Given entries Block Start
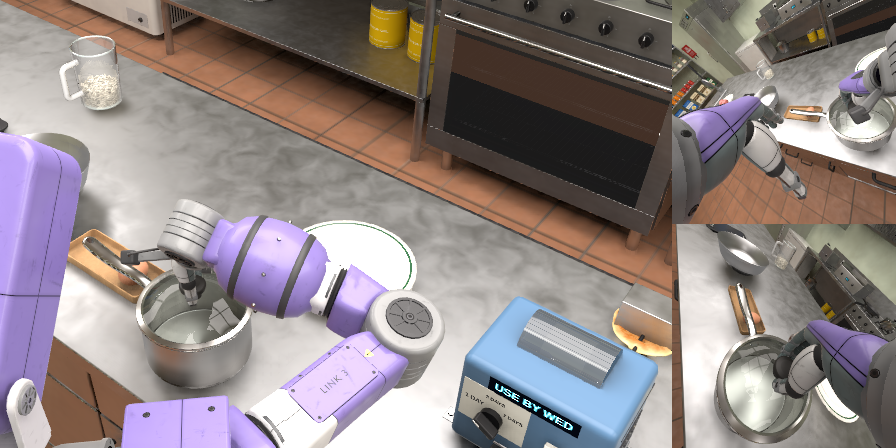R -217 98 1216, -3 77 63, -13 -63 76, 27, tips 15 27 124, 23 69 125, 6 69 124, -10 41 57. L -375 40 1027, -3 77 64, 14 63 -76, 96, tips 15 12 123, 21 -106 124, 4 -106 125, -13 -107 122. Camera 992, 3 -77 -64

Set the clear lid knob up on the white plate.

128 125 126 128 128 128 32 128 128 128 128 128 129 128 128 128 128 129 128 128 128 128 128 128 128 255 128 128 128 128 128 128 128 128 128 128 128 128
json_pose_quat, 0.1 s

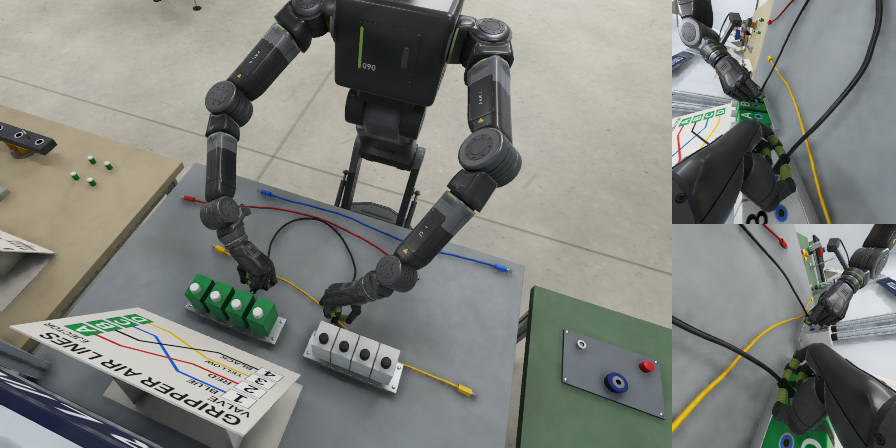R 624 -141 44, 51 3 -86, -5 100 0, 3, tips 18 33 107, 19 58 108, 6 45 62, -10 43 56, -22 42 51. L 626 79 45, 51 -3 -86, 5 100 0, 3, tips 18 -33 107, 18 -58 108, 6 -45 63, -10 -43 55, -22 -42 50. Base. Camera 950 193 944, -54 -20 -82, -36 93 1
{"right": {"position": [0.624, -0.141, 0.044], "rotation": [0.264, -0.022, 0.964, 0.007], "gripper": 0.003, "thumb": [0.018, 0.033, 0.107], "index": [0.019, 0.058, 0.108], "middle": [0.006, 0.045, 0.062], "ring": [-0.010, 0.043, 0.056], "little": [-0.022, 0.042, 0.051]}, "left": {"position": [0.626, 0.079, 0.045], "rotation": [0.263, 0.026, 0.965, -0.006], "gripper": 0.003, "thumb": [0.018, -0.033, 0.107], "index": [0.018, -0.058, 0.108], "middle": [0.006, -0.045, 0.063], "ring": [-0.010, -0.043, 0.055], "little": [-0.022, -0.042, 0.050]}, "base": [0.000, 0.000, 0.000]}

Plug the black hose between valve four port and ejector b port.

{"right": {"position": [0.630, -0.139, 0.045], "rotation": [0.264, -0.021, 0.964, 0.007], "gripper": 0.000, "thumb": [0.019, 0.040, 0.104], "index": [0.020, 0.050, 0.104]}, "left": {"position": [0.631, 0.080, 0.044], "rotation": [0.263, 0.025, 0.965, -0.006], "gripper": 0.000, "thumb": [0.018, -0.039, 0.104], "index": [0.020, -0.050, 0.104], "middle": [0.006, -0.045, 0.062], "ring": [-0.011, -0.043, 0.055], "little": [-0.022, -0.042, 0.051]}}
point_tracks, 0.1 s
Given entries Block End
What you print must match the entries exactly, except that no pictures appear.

R -217 98 1216, -3 77 63, -13 -63 76, 27, tips 15 27 124, 23 69 125, 6 69 124, -10 41 57. L -375 40 1027, -3 77 64, 14 63 -76, 96, tips 15 12 123, 21 -106 124, 4 -106 125, -13 -107 122. Camera 992, 3 -77 -64

Set the clear lid knob up on the white plate.

128 125 126 128 128 128 32 128 128 128 128 128 129 128 128 128 128 129 128 128 128 128 128 128 128 255 128 128 128 128 128 128 128 128 128 128 128 128
json_pose_quat, 0.1 s

R 624 -141 44, 51 3 -86, -5 100 0, 3, tips 18 33 107, 19 58 108, 6 45 62, -10 43 56, -22 42 51. L 626 79 45, 51 -3 -86, 5 100 0, 3, tips 18 -33 107, 18 -58 108, 6 -45 63, -10 -43 55, -22 -42 50. Base. Camera 950 193 944, -54 -20 -82, -36 93 1
{"right": {"position": [0.624, -0.141, 0.044], "rotation": [0.264, -0.022, 0.964, 0.007], "gripper": 0.003, "thumb": [0.018, 0.033, 0.107], "index": [0.019, 0.058, 0.108], "middle": [0.006, 0.045, 0.062], "ring": [-0.010, 0.043, 0.056], "little": [-0.022, 0.042, 0.051]}, "left": {"position": [0.626, 0.079, 0.045], "rotation": [0.263, 0.026, 0.965, -0.006], "gripper": 0.003, "thumb": [0.018, -0.033, 0.107], "index": [0.018, -0.058, 0.108], "middle": [0.006, -0.045, 0.063], "ring": [-0.010, -0.043, 0.055], "little": [-0.022, -0.042, 0.050]}, "base": [0.000, 0.000, 0.000]}

Plug the black hose between valve four port and ejector b port.

{"right": {"position": [0.630, -0.139, 0.045], "rotation": [0.264, -0.021, 0.964, 0.007], "gripper": 0.000, "thumb": [0.019, 0.040, 0.104], "index": [0.020, 0.050, 0.104]}, "left": {"position": [0.631, 0.080, 0.044], "rotation": [0.263, 0.025, 0.965, -0.006], "gripper": 0.000, "thumb": [0.018, -0.039, 0.104], "index": [0.020, -0.050, 0.104], "middle": [0.006, -0.045, 0.062], "ring": [-0.011, -0.043, 0.055], "little": [-0.022, -0.042, 0.051]}}
point_tracks, 0.1 s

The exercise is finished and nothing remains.